After a brave three-month fight, beloved Broadway actor Nick Cordero died of complications from the coronavirus on Sunday.
The recent father, 41, reportedly had no underlying conditions and his health struggles lasted long after he repeatedly tested negative for the virus.
The timeline of his decline is a tragic reminder that even young, healthy people with no pre-existing health issues — such as diabetes or obesity — can still die after catching the coronavirus.
The Tony Award-nominated actor’s health issues began in late March. After moving from New York to Los Angeles at the beginning of the month, the Hamilton, Ontario native began feeling intensely fatigued, spending almost a week in bed. On March 26, while changing his son Elvis’ diaper, he fainted.
An urgent-care clinic sent him home, with instructions to return four days later if he didn’t feel better.
By March 30, “Nick’s breathing became labored. I took him to Cedars-Sinai, and he stayed overnight,” his wife, celebrity trainer Amanda Kloots, told The Post in early May. A day later, the “A Bronx Tale” performer was moved to the intensive care unit, put into a medically induced coma and intubated, although tests for COVID-19 initially came back negative.

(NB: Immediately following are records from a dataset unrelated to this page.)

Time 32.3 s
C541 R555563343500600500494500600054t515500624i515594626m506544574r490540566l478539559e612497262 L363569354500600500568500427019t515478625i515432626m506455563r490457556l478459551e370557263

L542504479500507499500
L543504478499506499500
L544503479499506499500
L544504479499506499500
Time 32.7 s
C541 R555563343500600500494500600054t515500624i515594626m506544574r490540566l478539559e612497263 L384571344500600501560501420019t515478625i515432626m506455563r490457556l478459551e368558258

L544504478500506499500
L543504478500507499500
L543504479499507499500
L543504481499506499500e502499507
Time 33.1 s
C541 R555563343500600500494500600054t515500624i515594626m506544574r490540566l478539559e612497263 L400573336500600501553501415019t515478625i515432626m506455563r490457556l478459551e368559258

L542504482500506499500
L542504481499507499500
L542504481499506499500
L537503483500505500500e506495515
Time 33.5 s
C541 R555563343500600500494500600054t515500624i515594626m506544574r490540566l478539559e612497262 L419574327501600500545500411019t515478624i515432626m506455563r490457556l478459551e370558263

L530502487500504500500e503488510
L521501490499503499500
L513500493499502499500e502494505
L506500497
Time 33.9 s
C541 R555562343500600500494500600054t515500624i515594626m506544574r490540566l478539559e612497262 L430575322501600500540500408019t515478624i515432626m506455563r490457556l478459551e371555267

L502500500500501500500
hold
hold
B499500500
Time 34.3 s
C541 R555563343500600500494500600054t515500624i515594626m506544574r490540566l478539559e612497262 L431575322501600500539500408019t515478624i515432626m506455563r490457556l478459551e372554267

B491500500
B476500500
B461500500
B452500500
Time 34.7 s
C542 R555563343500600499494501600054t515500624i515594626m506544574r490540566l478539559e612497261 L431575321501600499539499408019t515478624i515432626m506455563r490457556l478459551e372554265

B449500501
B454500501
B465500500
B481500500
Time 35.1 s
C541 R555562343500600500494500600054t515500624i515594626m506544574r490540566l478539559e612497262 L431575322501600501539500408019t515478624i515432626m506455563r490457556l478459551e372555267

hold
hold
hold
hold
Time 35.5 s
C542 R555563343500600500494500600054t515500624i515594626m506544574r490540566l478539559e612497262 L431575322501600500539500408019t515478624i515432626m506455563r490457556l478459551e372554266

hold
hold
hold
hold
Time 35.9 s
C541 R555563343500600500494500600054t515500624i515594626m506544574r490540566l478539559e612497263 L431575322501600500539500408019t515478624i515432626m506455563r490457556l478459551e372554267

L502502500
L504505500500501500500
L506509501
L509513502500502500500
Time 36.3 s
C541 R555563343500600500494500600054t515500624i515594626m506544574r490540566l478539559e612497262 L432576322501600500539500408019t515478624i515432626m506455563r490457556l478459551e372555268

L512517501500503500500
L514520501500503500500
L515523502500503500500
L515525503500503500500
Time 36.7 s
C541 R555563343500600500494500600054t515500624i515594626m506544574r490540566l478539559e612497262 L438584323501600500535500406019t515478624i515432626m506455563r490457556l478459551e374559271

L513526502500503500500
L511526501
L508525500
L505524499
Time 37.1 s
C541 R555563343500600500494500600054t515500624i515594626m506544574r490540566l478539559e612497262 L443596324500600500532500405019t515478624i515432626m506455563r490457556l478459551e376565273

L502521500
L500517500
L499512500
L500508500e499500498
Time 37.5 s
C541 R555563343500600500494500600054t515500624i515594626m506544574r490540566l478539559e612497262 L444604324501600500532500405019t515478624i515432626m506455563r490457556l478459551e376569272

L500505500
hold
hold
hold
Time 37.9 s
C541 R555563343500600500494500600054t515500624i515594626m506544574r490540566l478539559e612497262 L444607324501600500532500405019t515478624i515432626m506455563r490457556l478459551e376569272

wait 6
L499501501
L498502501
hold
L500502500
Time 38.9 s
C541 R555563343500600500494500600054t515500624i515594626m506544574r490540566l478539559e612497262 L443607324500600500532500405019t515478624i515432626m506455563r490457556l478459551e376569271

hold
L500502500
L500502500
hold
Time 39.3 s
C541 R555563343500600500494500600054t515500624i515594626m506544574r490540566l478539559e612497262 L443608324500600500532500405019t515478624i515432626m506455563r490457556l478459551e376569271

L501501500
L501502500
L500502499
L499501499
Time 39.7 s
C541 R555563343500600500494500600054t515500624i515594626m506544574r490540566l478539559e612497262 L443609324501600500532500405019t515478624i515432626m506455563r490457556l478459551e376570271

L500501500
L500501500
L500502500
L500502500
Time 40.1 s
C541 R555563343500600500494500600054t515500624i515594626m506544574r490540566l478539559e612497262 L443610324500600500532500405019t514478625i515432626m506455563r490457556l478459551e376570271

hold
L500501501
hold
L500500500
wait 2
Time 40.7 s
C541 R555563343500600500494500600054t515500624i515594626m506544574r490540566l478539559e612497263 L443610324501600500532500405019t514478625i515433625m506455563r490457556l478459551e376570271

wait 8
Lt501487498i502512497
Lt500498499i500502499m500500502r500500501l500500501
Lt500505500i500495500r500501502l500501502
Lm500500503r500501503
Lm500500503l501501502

After six days on a ventilator at Cedars-Sinai medical center in LA, Cordero showed signs of improvement — unsurprising to his wife, 38, who expected him to get better, seeing as he was “41 and healthy,” — and doctors prepared to take it out, when he came close to death: For two minutes, he had no pulse. He spent the next five days on an extracorporeal membrane oxygenation (ECMO) machine that pumped and oxygenated his blood.
In mid-April, the “Waitress” actor had his right leg amputated to fix a blood flow issue. By the end of the month, Kloots announced on her Instagram Story, where she loyally documented her husband’s progress, that he may be turning a corner in his battle: He had twice tested negative for COVID-19. Tragically, the virus being out of his system did not mean the end to his health woes.
In early May, Cordero underwent a tracheostomy procedure to help remove him from a ventilator.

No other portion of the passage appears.